LONDON – Any visit to a film set tends to be a disorienting experience, characterized mostly by the odd sense of being between worlds: the fantasy of what will eventually appear on screen, and the constructional, often chaotic reality behind it. For “Thor: The Dark World,” however, that disconnect feels more apt than usual. Thor, after all, is a character who belongs to two worlds himself – though even the versions of Earth revealed to us at London’s Shepperton and Longcross Studios last October seem, well, not quite earthly.
Yet director Alan Taylor’s vision for the blond-maned superhero’s return to the screen is a lot more concerned with reality than Kenneth Branagh’s glossy, stylized 2011 franchise-starter. “Dark,” “real” and “physical” are words we hear repeated a lot as we speak to the film’s army of gifted craftsmen. We’re still in the realm of the gods – just with a little more grit this time.
Still, the two-day glimpse we were given suggests viewers can still expect plenty of extravagant Marvel spectacle from a production whose shoot took the crew as far afield as Norway and Iceland. In the words of executive producer Craig Kyle: “We”re really going to get out there to explore as much of Asgard as we can. It”s really important for us, as we move further out in the stars, that we move deeper into the worlds we”re visiting.

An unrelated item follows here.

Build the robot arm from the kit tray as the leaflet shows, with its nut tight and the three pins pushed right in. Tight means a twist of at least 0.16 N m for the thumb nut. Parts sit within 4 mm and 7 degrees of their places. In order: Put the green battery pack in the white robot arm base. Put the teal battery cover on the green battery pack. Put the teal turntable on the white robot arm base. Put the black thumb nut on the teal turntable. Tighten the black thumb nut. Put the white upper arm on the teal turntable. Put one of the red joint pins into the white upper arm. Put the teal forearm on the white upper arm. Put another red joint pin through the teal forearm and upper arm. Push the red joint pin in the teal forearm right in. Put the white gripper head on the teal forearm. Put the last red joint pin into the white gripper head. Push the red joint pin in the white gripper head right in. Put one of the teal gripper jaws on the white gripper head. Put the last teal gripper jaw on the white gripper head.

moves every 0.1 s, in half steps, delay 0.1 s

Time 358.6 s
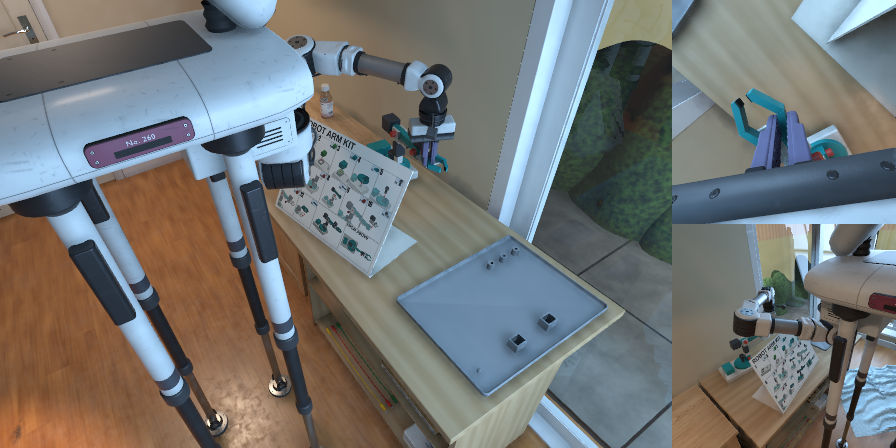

“We spent more time outside of sets to just really capture the environments of the world and to get in there and improve the costumes – it”s just about elevating everything. Marvel”s always wanting to do what it takes to meet the demands of our very, uh, demanding fans. You know, they deserve it. So, we”re budget conscious, but we”re not going to harm the film for the sake of a dollar.”
Emmy-nominated production designer Charles Wood is a newcomer to the franchise, having first delved into this kind of fantasy territory on 2012’s “Wrath of the Titans” – he’s now firmly embedded in the Marvel family, having also designed the upcoming “Guardians of the Galaxy.” He has nothing but praise for the studio, citing their “very strong” visual development department and their generous pre-production schedule: “Whereas normally you might get this 22-week pre-production period, you certainly get more with Marvel.”
The extra time was necessary to develop a universe as complex as this one. Expanding on the world of the first film, Wood incorporated a range of ethnic and architectural reference points. “The basis of it was Norse runic shapes,” he tells us, though Islamic, Chinese and Gothic Romanesque influences also came into play.
Though many of the sets were digitally extended – something of a necessity when dealing with 300-foot high palace halls – Wood was determined to keep things as physically constructed as possible, “to get as much in the camera as we can.” “We wanted to create worlds or environments which are tangible, which have a historic base, which actually have sort of a human reference to them from our planet,” he says. “And we wanted to set that against these kind of futuristic technologies, so there”s kind of a yin-and-yang thing going.”
Certainly, the sets we’re allowed to see – from the grand chambers of Asgard to Jane’s boho London apartment, have a pleasingly old-school solidity to them. Wood explains that the observatory from the first film has been “rebooted,” while other familiar elements like the rainbow bridge will be present once more. Most impressively, we’re given a glimpse of the Hedrosyl set, a “tree of life” in whose branches all Nine Realms will be visible.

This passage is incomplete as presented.